Sunset over Smith Valley residents.
Michael Plyler
The western edge of Smith Valley at sunrise, looking north off of Upper Colony Road.

Copper is essential to modern technology. But Smith Valley residents worry about a mine’s effect on their water

Editor's note: This story's reporting was supported by the Pulitzer Center.

Leslie Sonne lives on a ranch in Northern Nevada’s Smith Valley, with four dogs, 30 chickens, two alpacas, three horses, and a stray cat named Ella. When I visit the ranch on a balmy June day, she’s trying to coax that cat inside a shed.

“Come on, Ella. Come on, kitty. Come on, momma,” she says, but Ella stays put. “All right, if you’re going to be that way, you don’t get to go back in where it’s nice and cool.”

Sonne’s husband, who collects antiques as a hobby, converted the shed into an old-timey general store when they moved here from Monterey, California, in late 2019. Sonne had retired from the Monterey Police Department, and the couple wanted to spend their days off-roading, stargazing, and enjoying the much-needed quiet and space in this rural corner of Nevada.

“We bought our lovely dream property abutting public lands here in Smith Valley in order to just enjoy the outdoors and the property and rescue dogs and rescue horses and rescue alpacas, and lots of chickens,” Sonne says.

And she was enjoying the outdoors, until she learned about a potential copper mining project in the valley she now calls home.

Sonne’s neighbor, Judy Harker, found out about the project from a friend. She learned that Hudbay Minerals, the company behind the project, wants to mine more than two billion tons of copper from an open pit on the east side of the valley. The pit would be more than a mile across and wide, and 2,100 feet deep.

Harker, who has lived in Smith Valley for more than 20 years, was worried about its potential impact to groundwater and the local ecosystem. So she, Sonne, and others in the valley banded together to create the group Citizens to Protect Smith Valley. They’re not against the mine, but they want to make their concerns known as the permitting process gets underway.

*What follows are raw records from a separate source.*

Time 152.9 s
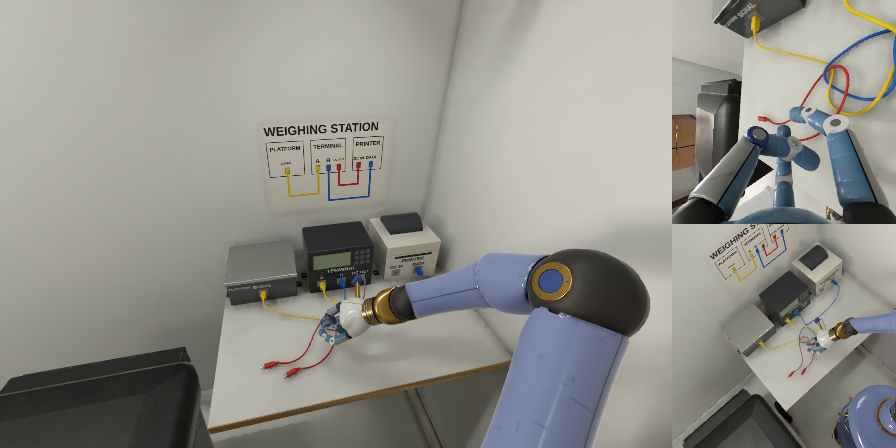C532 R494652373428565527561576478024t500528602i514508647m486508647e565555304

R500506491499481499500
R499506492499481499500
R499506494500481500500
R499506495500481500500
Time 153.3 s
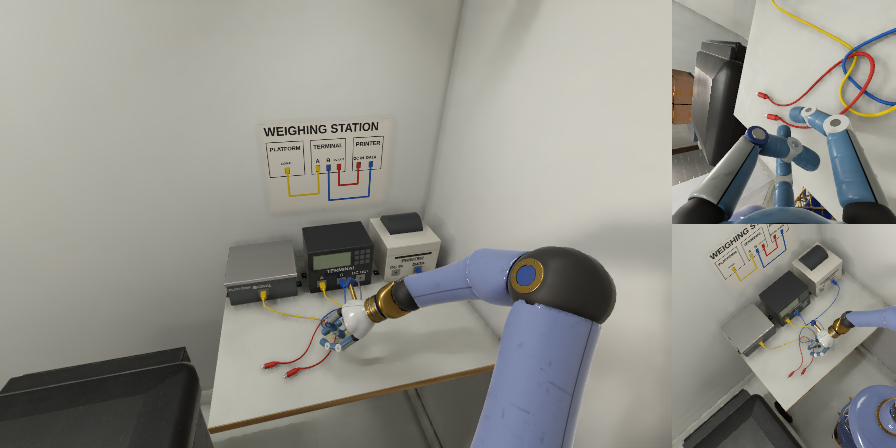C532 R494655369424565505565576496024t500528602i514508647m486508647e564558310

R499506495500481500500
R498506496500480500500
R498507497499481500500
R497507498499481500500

“It was really more about looking at water, looking at the environment, and trying to maintain the quality of life that we have in the valley, and really protecting the agriculture and the rural way of life, and protecting our open space as well,” Harker says.

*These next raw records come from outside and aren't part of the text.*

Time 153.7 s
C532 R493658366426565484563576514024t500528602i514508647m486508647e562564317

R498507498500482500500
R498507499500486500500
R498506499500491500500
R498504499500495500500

The turquoise water of the abandoned Anaconda Copper Mine outside of Yerington, Nevada.
AP
The turquoise water of the abandoned Anaconda Copper Mine outside of Yerington, Nevada.

Copper is a hot commodity in the western United States. It’s used in many different materials that power our daily lives, like electrical wiring and pipes. And it’s used in solar panels and electric car batteries, which are important to transitioning society off fossil fuels to combat climate change.

President Donald Trump’s administration is not exactly jumping at green energy development, but it does want the United States to produce more copper. In July, Trump announced a 50 percent tariff on copper imports. The aim is to reduce the country’s reliance on foreign nations for this material — especially China.

Amanda Hilton, president of the Nevada Mining Association, agrees, saying, “I am growing exceedingly concerned when looking at how much mineral production is happening overseas that the United States is dependent on, and now that we are seeing impacts from China shutting down the export of certain minerals, our country is starting to feel the pain.”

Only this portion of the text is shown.